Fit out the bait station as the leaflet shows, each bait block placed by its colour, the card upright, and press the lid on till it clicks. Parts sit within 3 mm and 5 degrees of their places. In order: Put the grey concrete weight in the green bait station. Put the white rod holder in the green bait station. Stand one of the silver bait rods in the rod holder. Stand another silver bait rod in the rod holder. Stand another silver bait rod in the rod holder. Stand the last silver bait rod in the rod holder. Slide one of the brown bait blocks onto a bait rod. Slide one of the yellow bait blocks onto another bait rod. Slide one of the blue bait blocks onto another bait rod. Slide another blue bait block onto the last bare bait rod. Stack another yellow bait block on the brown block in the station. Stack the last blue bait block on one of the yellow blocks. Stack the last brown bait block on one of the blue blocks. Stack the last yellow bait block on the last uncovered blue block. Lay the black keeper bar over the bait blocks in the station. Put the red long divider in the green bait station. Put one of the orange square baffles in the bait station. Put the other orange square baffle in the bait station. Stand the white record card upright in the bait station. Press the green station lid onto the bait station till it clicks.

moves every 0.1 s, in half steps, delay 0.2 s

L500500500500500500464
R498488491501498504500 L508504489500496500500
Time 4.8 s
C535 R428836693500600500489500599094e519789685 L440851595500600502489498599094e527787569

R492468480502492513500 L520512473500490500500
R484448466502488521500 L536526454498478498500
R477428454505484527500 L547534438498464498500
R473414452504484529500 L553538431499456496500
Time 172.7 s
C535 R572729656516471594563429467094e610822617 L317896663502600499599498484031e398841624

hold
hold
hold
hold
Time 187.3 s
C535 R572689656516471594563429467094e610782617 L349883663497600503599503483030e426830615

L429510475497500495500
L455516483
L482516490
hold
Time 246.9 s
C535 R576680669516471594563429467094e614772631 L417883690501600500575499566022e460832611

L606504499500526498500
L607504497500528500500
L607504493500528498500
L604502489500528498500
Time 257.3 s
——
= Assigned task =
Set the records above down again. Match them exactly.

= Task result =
Fit out the bait station as the leaflet shows, each bait block placed by its colour, the card upright, and press the lid on till it clicks. Parts sit within 3 mm and 5 degrees of their places. In order: Put the grey concrete weight in the green bait station. Put the white rod holder in the green bait station. Stand one of the silver bait rods in the rod holder. Stand another silver bait rod in the rod holder. Stand another silver bait rod in the rod holder. Stand the last silver bait rod in the rod holder. Slide one of the brown bait blocks onto a bait rod. Slide one of the yellow bait blocks onto another bait rod. Slide one of the blue bait blocks onto another bait rod. Slide another blue bait block onto the last bare bait rod. Stack another yellow bait block on the brown block in the station. Stack the last blue bait block on one of the yellow blocks. Stack the last brown bait block on one of the blue blocks. Stack the last yellow bait block on the last uncovered blue block. Lay the black keeper bar over the bait blocks in the station. Put the red long divider in the green bait station. Put one of the orange square baffles in the bait station. Put the other orange square baffle in the bait station. Stand the white record card upright in the bait station. Press the green station lid onto the bait station till it clicks.

moves every 0.1 s, in half steps, delay 0.2 s

L500500500500500500464
R498488491501498504500 L508504489500496500500
Time 4.8 s
C535 R428836693500600500489500599094e519789685 L440851595500600502489498599094e527787569

R492468480502492513500 L520512473500490500500
R484448466502488521500 L536526454498478498500
R477428454505484527500 L547534438498464498500
R473414452504484529500 L553538431499456496500
Time 172.7 s
C535 R572729656516471594563429467094e610822617 L317896663502600499599498484031e398841624

hold
hold
hold
hold
Time 187.3 s
C535 R572689656516471594563429467094e610782617 L349883663497600503599503483030e426830615

L429510475497500495500
L455516483
L482516490
hold
Time 246.9 s
C535 R576680669516471594563429467094e614772631 L417883690501600500575499566022e460832611

L606504499500526498500
L607504497500528500500
L607504493500528498500
L604502489500528498500
Time 257.3 s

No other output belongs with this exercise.